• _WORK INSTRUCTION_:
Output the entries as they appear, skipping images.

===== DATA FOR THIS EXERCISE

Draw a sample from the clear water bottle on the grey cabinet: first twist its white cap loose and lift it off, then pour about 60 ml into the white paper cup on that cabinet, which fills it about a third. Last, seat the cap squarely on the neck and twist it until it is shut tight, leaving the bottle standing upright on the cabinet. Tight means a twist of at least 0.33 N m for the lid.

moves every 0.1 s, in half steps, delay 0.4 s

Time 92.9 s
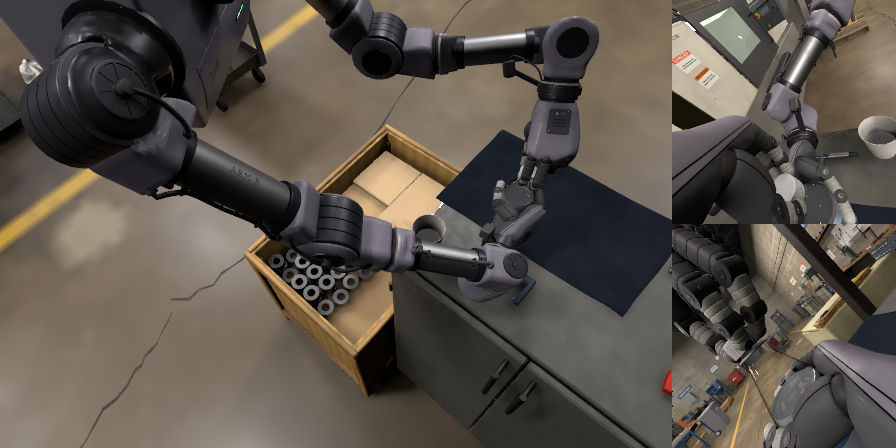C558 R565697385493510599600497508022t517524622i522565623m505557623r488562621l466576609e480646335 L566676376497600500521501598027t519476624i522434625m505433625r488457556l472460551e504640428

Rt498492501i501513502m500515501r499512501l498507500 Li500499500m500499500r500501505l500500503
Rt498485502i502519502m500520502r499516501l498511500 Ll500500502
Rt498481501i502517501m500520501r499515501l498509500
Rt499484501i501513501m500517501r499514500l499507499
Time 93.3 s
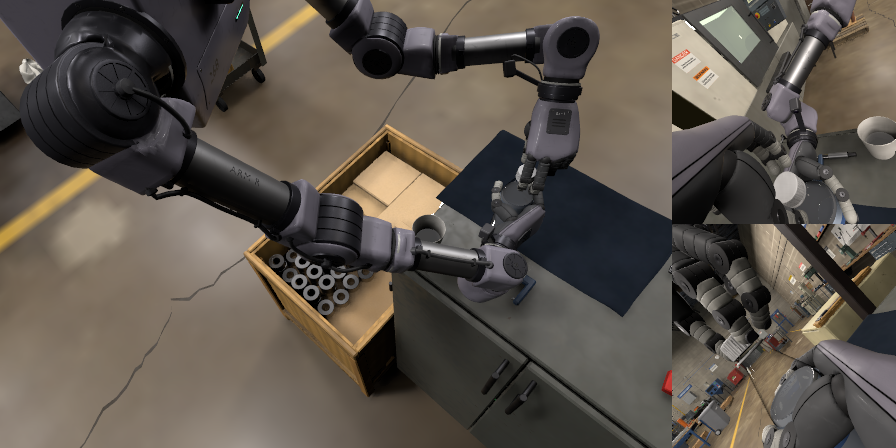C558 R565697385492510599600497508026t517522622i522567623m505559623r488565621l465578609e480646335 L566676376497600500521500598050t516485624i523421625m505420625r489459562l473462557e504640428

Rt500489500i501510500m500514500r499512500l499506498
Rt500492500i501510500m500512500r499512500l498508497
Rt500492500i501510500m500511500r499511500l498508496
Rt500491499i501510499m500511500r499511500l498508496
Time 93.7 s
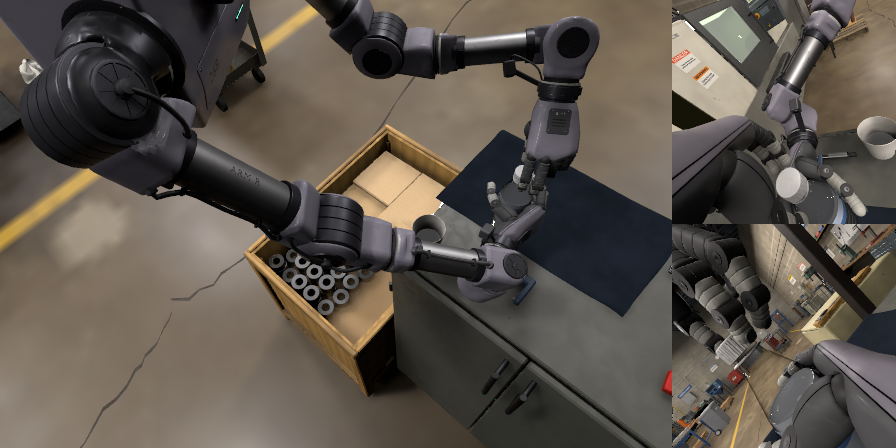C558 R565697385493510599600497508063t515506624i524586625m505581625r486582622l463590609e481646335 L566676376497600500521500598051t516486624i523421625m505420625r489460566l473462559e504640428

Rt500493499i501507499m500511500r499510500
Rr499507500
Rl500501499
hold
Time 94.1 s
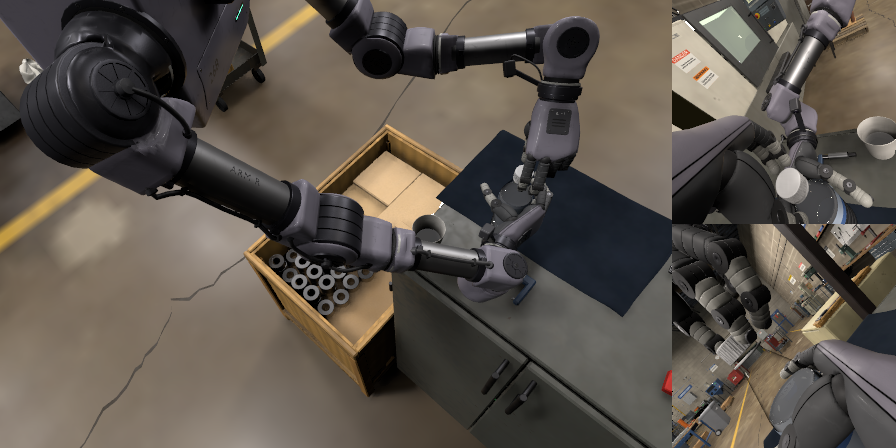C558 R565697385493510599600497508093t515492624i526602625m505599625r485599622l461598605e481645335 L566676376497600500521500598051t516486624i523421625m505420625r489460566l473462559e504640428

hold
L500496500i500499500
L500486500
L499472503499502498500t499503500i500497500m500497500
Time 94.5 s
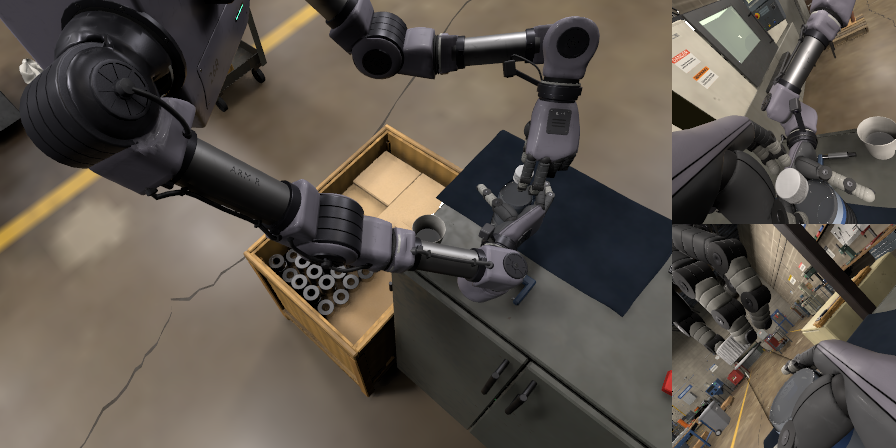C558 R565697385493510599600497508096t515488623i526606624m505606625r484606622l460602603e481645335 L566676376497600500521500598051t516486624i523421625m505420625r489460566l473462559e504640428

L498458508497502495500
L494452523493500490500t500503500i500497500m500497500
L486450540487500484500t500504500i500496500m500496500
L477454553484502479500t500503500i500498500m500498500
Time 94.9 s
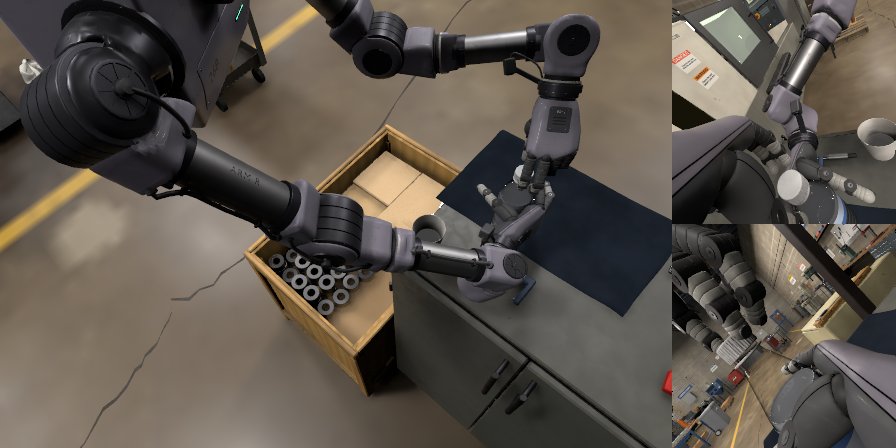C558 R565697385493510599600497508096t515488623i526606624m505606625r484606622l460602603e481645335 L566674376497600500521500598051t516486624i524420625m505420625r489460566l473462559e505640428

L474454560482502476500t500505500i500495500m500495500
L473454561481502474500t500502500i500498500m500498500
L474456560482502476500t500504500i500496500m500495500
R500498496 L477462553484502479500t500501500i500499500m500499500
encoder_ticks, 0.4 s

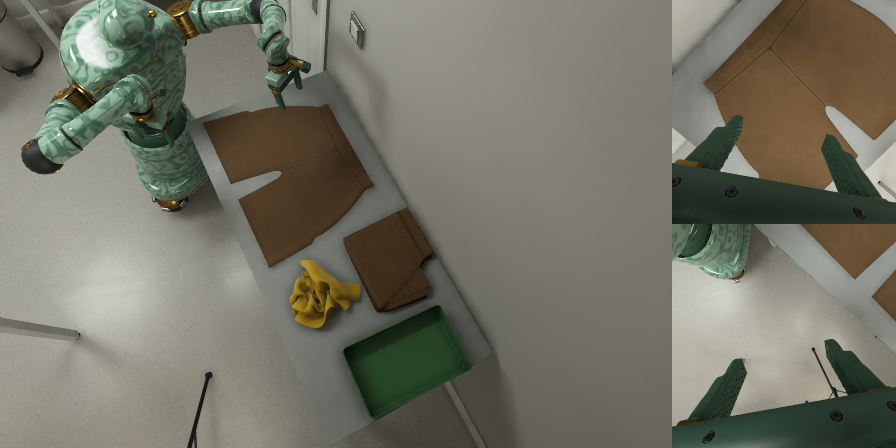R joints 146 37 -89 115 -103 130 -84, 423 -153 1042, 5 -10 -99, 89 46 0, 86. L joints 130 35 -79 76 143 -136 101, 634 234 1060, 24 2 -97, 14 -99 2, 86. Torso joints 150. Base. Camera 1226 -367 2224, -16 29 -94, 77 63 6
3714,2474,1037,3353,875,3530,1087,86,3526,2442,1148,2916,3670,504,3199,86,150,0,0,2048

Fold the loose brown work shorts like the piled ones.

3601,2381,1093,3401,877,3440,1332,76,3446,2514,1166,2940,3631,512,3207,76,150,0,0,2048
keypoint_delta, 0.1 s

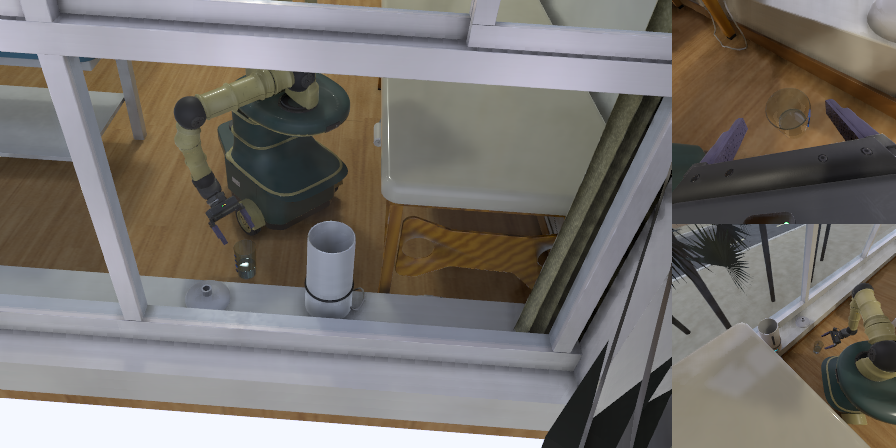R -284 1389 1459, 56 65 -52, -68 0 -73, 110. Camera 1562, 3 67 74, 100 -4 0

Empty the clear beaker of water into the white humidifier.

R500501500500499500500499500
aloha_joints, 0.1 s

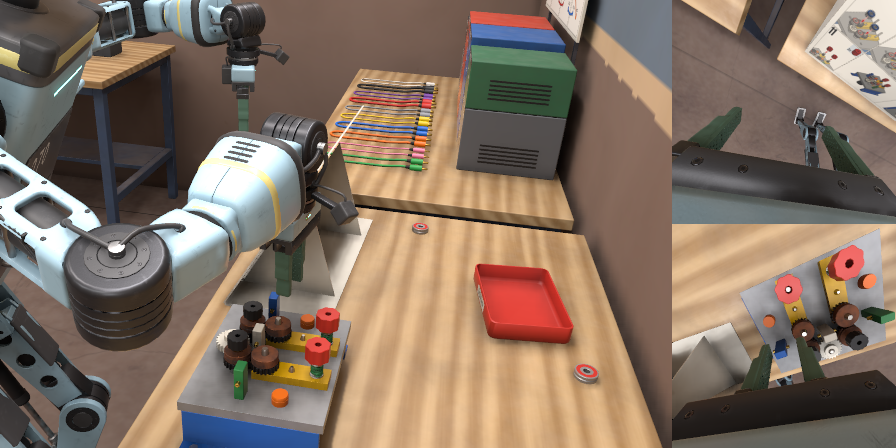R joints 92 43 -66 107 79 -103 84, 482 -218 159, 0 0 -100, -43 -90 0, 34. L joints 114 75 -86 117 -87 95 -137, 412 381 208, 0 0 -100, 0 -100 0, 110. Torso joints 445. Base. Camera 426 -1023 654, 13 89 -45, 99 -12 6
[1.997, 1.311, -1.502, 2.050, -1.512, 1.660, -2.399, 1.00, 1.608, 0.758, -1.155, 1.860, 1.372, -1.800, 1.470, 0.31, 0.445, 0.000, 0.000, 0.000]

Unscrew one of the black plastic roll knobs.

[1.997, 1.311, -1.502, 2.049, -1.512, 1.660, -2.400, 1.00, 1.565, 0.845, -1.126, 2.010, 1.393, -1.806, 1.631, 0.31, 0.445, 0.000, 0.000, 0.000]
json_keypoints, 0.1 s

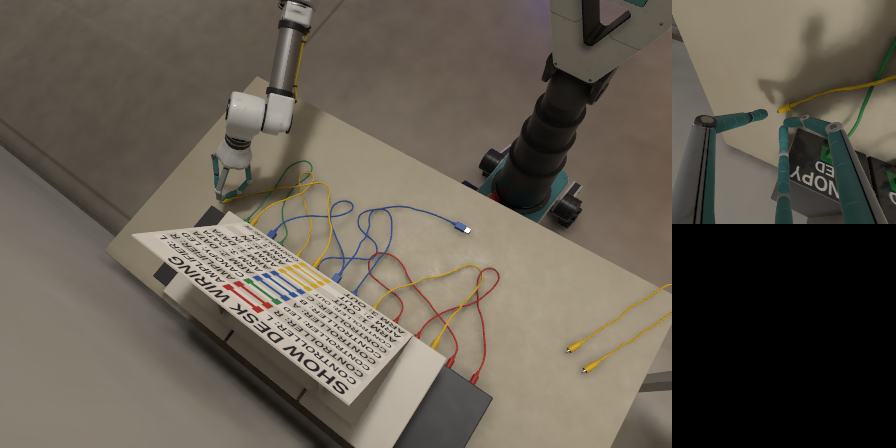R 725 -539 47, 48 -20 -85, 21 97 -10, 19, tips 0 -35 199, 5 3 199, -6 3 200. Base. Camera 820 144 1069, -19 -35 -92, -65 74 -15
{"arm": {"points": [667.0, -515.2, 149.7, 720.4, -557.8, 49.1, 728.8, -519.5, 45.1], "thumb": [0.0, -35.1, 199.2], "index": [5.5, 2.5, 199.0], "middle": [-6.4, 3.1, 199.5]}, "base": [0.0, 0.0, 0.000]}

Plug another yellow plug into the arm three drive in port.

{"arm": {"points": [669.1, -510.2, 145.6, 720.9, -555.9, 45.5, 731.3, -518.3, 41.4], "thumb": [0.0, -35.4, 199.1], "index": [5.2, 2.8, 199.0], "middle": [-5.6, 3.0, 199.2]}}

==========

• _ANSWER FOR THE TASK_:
Draw a sample from the clear water bottle on the grey cabinet: first twist its white cap loose and lift it off, then pour about 60 ml into the white paper cup on that cabinet, which fills it about a third. Last, seat the cap squarely on the neck and twist it until it is shut tight, leaving the bottle standing upright on the cabinet. Tight means a twist of at least 0.33 N m for the lid.

moves every 0.1 s, in half steps, delay 0.4 s

Time 92.9 s
C558 R565697385493510599600497508022t517524622i522565623m505557623r488562621l466576609e480646335 L566676376497600500521501598027t519476624i522434625m505433625r488457556l472460551e504640428

Rt498492501i501513502m500515501r499512501l498507500 Li500499500m500499500r500501505l500500503
Rt498485502i502519502m500520502r499516501l498511500 Ll500500502
Rt498481501i502517501m500520501r499515501l498509500
Rt499484501i501513501m500517501r499514500l499507499
Time 93.3 s
C558 R565697385492510599600497508026t517522622i522567623m505559623r488565621l465578609e480646335 L566676376497600500521500598050t516485624i523421625m505420625r489459562l473462557e504640428

Rt500489500i501510500m500514500r499512500l499506498
Rt500492500i501510500m500512500r499512500l498508497
Rt500492500i501510500m500511500r499511500l498508496
Rt500491499i501510499m500511500r499511500l498508496
Time 93.7 s
C558 R565697385493510599600497508063t515506624i524586625m505581625r486582622l463590609e481646335 L566676376497600500521500598051t516486624i523421625m505420625r489460566l473462559e504640428

Rt500493499i501507499m500511500r499510500
Rr499507500
Rl500501499
hold
Time 94.1 s
C558 R565697385493510599600497508093t515492624i526602625m505599625r485599622l461598605e481645335 L566676376497600500521500598051t516486624i523421625m505420625r489460566l473462559e504640428

hold
L500496500i500499500
L500486500
L499472503499502498500t499503500i500497500m500497500
Time 94.5 s
C558 R565697385493510599600497508096t515488623i526606624m505606625r484606622l460602603e481645335 L566676376497600500521500598051t516486624i523421625m505420625r489460566l473462559e504640428

L498458508497502495500
L494452523493500490500t500503500i500497500m500497500
L486450540487500484500t500504500i500496500m500496500
L477454553484502479500t500503500i500498500m500498500
Time 94.9 s
C558 R565697385493510599600497508096t515488623i526606624m505606625r484606622l460602603e481645335 L566674376497600500521500598051t516486624i524420625m505420625r489460566l473462559e505640428

L474454560482502476500t500505500i500495500m500495500
L473454561481502474500t500502500i500498500m500498500
L474456560482502476500t500504500i500496500m500495500
R500498496 L477462553484502479500t500501500i500499500m500499500
encoder_ticks, 0.4 s

R joints 146 37 -89 115 -103 130 -84, 423 -153 1042, 5 -10 -99, 89 46 0, 86. L joints 130 35 -79 76 143 -136 101, 634 234 1060, 24 2 -97, 14 -99 2, 86. Torso joints 150. Base. Camera 1226 -367 2224, -16 29 -94, 77 63 6
3714,2474,1037,3353,875,3530,1087,86,3526,2442,1148,2916,3670,504,3199,86,150,0,0,2048

Fold the loose brown work shorts like the piled ones.

3601,2381,1093,3401,877,3440,1332,76,3446,2514,1166,2940,3631,512,3207,76,150,0,0,2048
keypoint_delta, 0.1 s

R -284 1389 1459, 56 65 -52, -68 0 -73, 110. Camera 1562, 3 67 74, 100 -4 0

Empty the clear beaker of water into the white humidifier.

R500501500500499500500499500
aloha_joints, 0.1 s

R joints 92 43 -66 107 79 -103 84, 482 -218 159, 0 0 -100, -43 -90 0, 34. L joints 114 75 -86 117 -87 95 -137, 412 381 208, 0 0 -100, 0 -100 0, 110. Torso joints 445. Base. Camera 426 -1023 654, 13 89 -45, 99 -12 6
[1.997, 1.311, -1.502, 2.050, -1.512, 1.660, -2.399, 1.00, 1.608, 0.758, -1.155, 1.860, 1.372, -1.800, 1.470, 0.31, 0.445, 0.000, 0.000, 0.000]

Unscrew one of the black plastic roll knobs.

[1.997, 1.311, -1.502, 2.049, -1.512, 1.660, -2.400, 1.00, 1.565, 0.845, -1.126, 2.010, 1.393, -1.806, 1.631, 0.31, 0.445, 0.000, 0.000, 0.000]
json_keypoints, 0.1 s

R 725 -539 47, 48 -20 -85, 21 97 -10, 19, tips 0 -35 199, 5 3 199, -6 3 200. Base. Camera 820 144 1069, -19 -35 -92, -65 74 -15
{"arm": {"points": [667.0, -515.2, 149.7, 720.4, -557.8, 49.1, 728.8, -519.5, 45.1], "thumb": [0.0, -35.1, 199.2], "index": [5.5, 2.5, 199.0], "middle": [-6.4, 3.1, 199.5]}, "base": [0.0, 0.0, 0.000]}

Plug another yellow plug into the arm three drive in port.

{"arm": {"points": [669.1, -510.2, 145.6, 720.9, -555.9, 45.5, 731.3, -518.3, 41.4], "thumb": [0.0, -35.4, 199.1], "index": [5.2, 2.8, 199.0], "middle": [-5.6, 3.0, 199.2]}}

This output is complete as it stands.